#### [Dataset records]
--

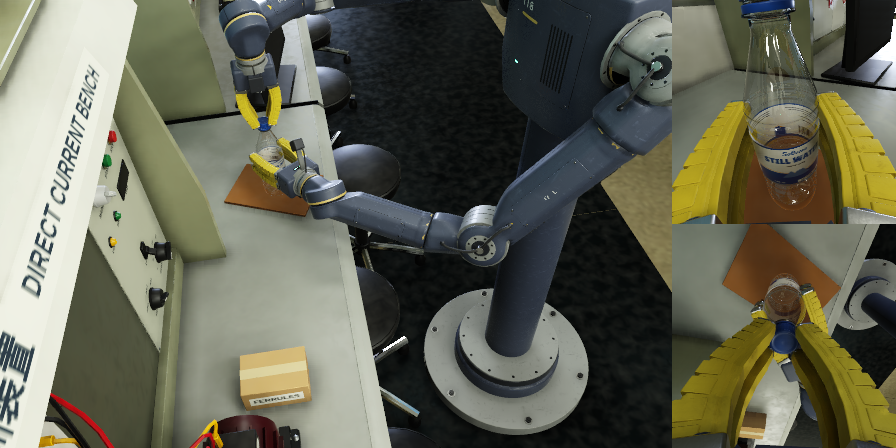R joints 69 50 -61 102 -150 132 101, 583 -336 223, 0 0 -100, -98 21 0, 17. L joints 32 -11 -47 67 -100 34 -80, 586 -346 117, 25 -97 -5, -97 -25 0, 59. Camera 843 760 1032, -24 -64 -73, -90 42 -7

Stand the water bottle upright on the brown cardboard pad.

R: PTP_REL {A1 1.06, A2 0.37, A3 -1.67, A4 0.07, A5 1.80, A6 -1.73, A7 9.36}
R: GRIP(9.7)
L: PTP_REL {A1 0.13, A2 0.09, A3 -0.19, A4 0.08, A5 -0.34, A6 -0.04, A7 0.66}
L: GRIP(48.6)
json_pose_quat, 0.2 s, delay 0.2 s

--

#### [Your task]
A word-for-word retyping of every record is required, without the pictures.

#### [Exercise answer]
R joints 69 50 -61 102 -150 132 101, 583 -336 223, 0 0 -100, -98 21 0, 17. L joints 32 -11 -47 67 -100 34 -80, 586 -346 117, 25 -97 -5, -97 -25 0, 59. Camera 843 760 1032, -24 -64 -73, -90 42 -7

Stand the water bottle upright on the brown cardboard pad.

R: PTP_REL {A1 1.06, A2 0.37, A3 -1.67, A4 0.07, A5 1.80, A6 -1.73, A7 9.36}
R: GRIP(9.7)
L: PTP_REL {A1 0.13, A2 0.09, A3 -0.19, A4 0.08, A5 -0.34, A6 -0.04, A7 0.66}
L: GRIP(48.6)
json_pose_quat, 0.2 s, delay 0.2 s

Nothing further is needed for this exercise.